Please note this is meant to be more fun than serious security advice

Contributing to TLDR Pages has introduced me to tons of interesting and useful commands like lastb, which shows the details of failed login attempts. Of course you can't write good instructions for unfamiliar material so I ran lastb -iw on one of my AWS VMs and got a rather unpleasant surprise:

AWS_VM: sudo lastb -iw | wc -l 
967

967 failed logins? I know this wasn't me because I authorize with public keys. I doubt that this is a targeted attack because this VM doesn't have an aftermarket CNAME or publicized IP address. Are there really this many botnets in-flight?

The nice people from GCP offer a no-strings micro VM for free, let's provision one and see how long it sits unmolested before it's probed for SSH

GCP_VM: uptime
22:21:47 up 5 min,  1 user,  load average: 0.00, 0.00, 0.00
GCP_VM: lastb | wc -l 
2

Well this is a grim development: 5 minutes until the first SSH probe. I would like to see where these people are coming from, but don't want to waste my (very) limited resources on a dedicated honeypot; let's try for lightweight data collection on already-running VMs.

Choose Your Weapon

• bash and awk can be considered part of the Linux firmament.

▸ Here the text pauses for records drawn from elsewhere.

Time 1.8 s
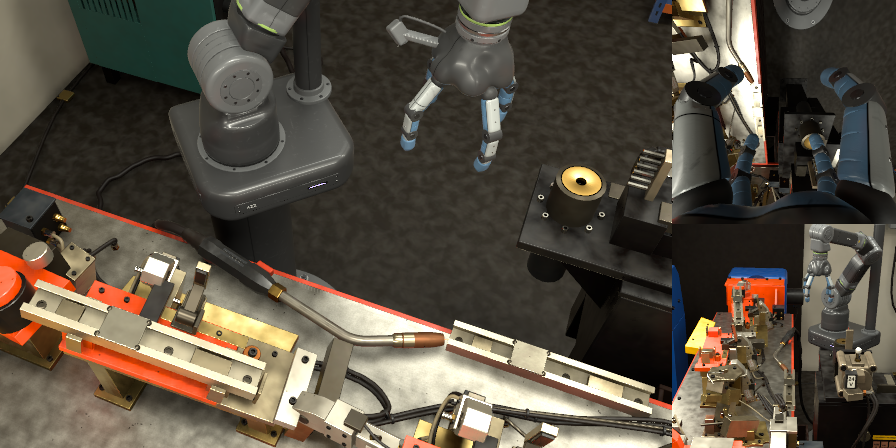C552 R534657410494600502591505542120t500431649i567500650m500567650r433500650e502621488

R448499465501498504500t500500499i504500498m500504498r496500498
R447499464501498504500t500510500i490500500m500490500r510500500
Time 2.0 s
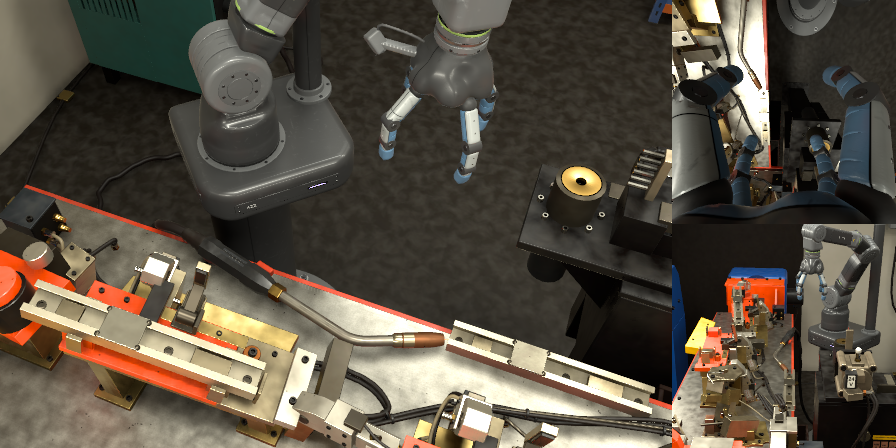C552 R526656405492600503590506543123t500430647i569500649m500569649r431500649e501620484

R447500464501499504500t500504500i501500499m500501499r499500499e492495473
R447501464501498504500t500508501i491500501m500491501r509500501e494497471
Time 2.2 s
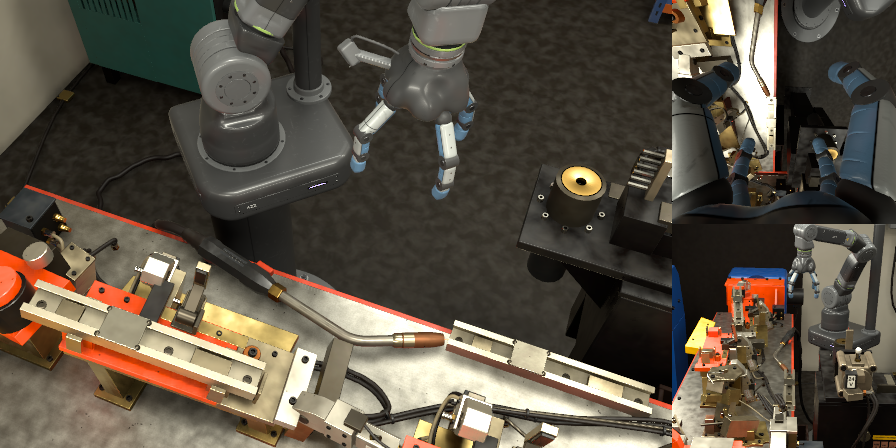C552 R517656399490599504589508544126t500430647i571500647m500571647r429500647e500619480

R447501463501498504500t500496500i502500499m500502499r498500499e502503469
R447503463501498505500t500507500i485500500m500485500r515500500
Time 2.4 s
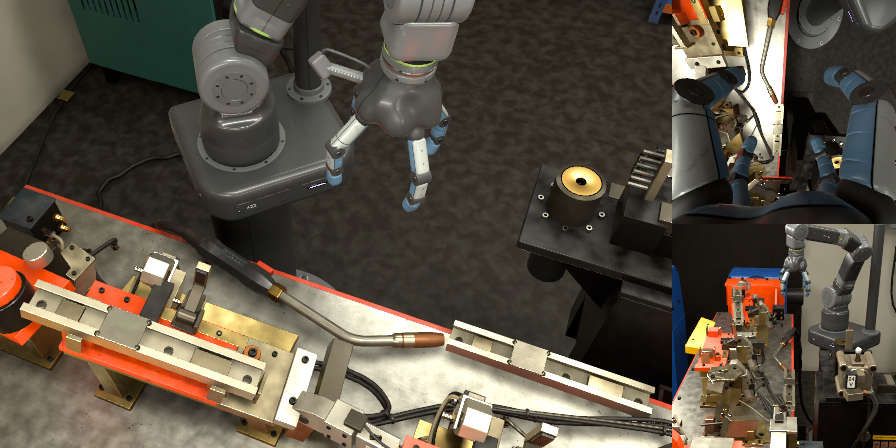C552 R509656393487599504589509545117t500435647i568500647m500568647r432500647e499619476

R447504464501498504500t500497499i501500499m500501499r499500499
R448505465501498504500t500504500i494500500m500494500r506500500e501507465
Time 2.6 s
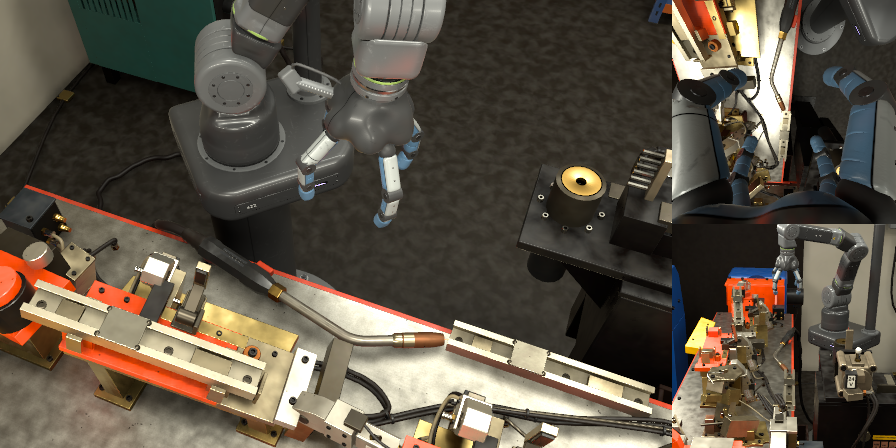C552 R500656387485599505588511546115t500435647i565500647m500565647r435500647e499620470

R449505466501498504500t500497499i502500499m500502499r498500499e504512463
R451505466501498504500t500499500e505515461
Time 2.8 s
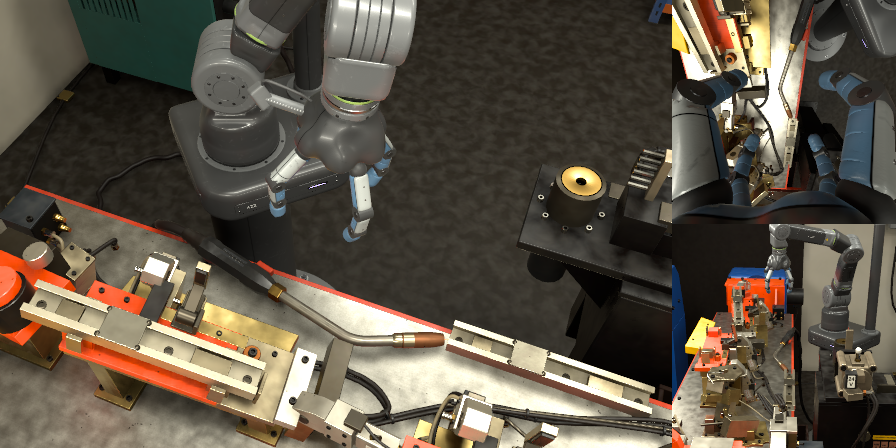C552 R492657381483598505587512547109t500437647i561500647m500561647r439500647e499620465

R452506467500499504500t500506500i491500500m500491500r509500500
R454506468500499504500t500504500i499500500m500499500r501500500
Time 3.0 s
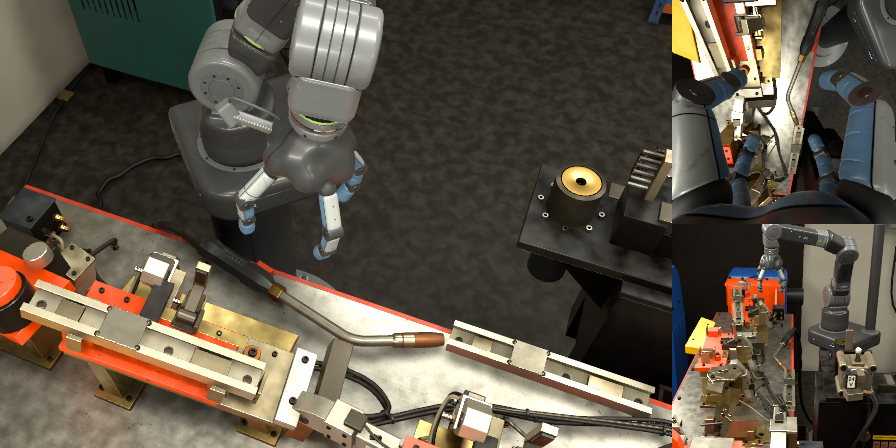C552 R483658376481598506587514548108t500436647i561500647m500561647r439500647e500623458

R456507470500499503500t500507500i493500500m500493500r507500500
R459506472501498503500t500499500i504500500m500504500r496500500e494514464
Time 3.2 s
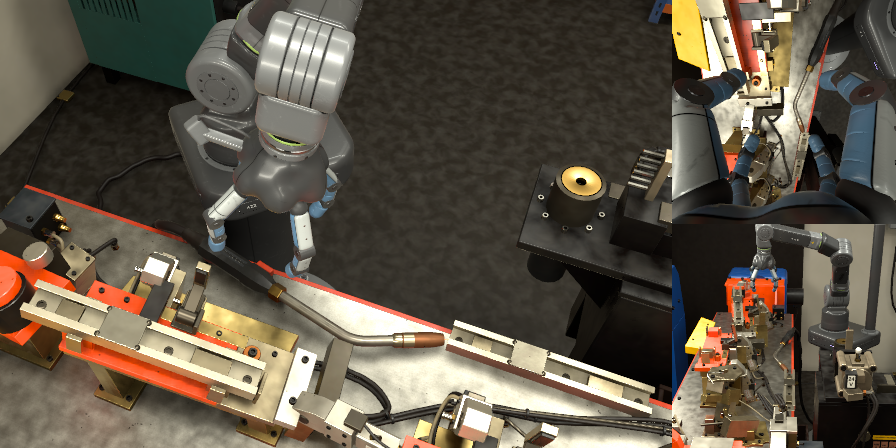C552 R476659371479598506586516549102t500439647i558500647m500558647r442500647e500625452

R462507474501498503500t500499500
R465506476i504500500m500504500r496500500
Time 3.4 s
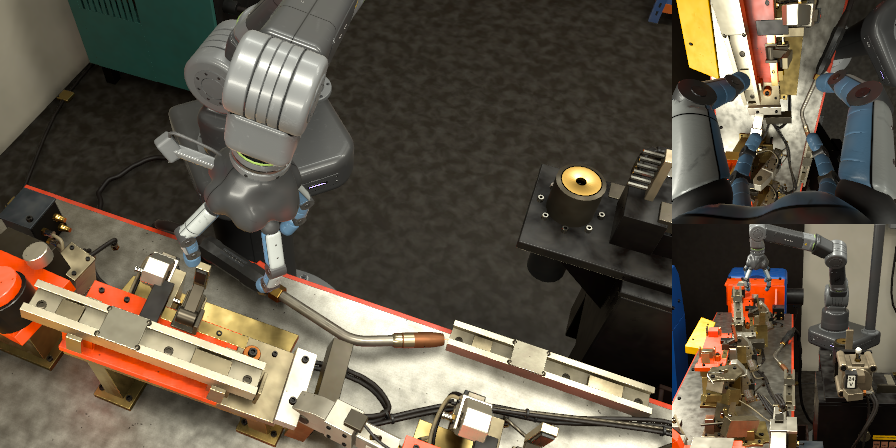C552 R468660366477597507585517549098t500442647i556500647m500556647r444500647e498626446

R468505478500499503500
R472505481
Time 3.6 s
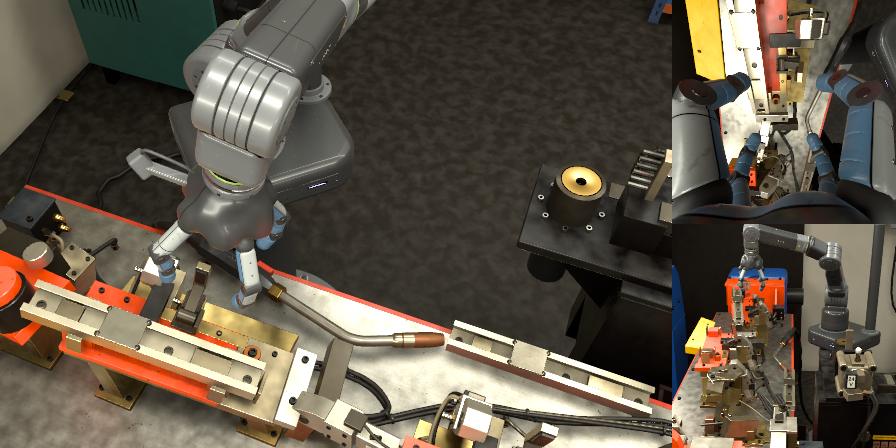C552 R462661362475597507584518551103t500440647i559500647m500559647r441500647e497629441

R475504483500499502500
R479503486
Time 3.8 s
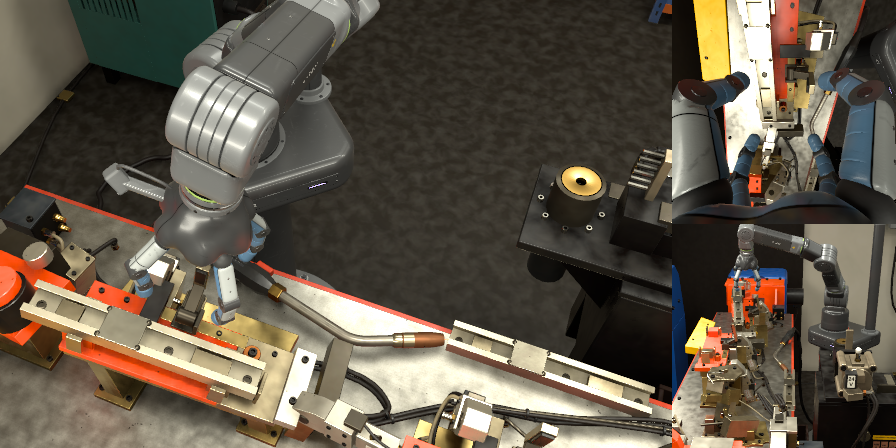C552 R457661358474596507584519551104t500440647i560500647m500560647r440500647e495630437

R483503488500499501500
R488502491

• curl is pretty ubiquitous on interactive VMs.

• https://mapbox.io graciously offers an SVG mapping API with a free-tier.

• https://ipstack.com offers an IP address geolocation API with a free-tier.

To avoid overwhelming the goodwill of these API providers, we will restrict our queries to IPs that probed our VM in the last 24 hours.

#!/bin/bash

# Set token data here. Because requests want a token in the URL,
# a .netrc file can't be used to store credentials
#
IPSTACK_TOKEN=""
MAPBOX_TOKEN=""

# Get a timestamp of 24 hours ago in epoch seconds
#
STANDOFF=$(date -d "24 hours ago" +%s)

# Capture failed logins with a timestamp < 24-hours-ago to a buffer file
#
sudo lastb -i | awk '{ print $3,$5,$6,$7 }' | while read ip datum
do
  [[ "$(date -d "$datum" +%s)" -gt "$STANDOFF" ]] && echo -e "$ip"
done > /tmp/LASTB_IP_BUFFER

# Get the top 150 IPs by connection count
sort /tmp/LASTB_IP_BUFFER | uniq -c | sort -rnk1 | awk '{ print $2,$1 }' | head -150 | while read IP time
do
    # Get Lat/Long data
    curl -s "http://api.ipstack.com/$IP?access_key=$IPSTACK_TOKEN&fields=longitude,latitude" | python -m json.tool | awk '/longitude|latitude/ { printf $NF" " }' | tr -d "," | awk '$1 != "null" { print "pin-s+0FF("$2","$1")," }'

# Smush all coordinates into a string to make a single call to Mapbox.io
done | tr -d "\n" | sed -e 's/,$//g' > /tmp/coords

curl -s "https://api.mapbox.com/styles/v1/mapbox/dark-v10/static/"$(cat /tmp/coords)"/0,40,1.35,0/1280x1024?access_token=$MAPBOX_TOKEN" > worms.png

rm /tmp/LASTB_IP_BUFFER /tmp/coords

And here we have a handsome world map with pins stuck in every probing botnet's source-IP location, suitable for framing or scaring your boss.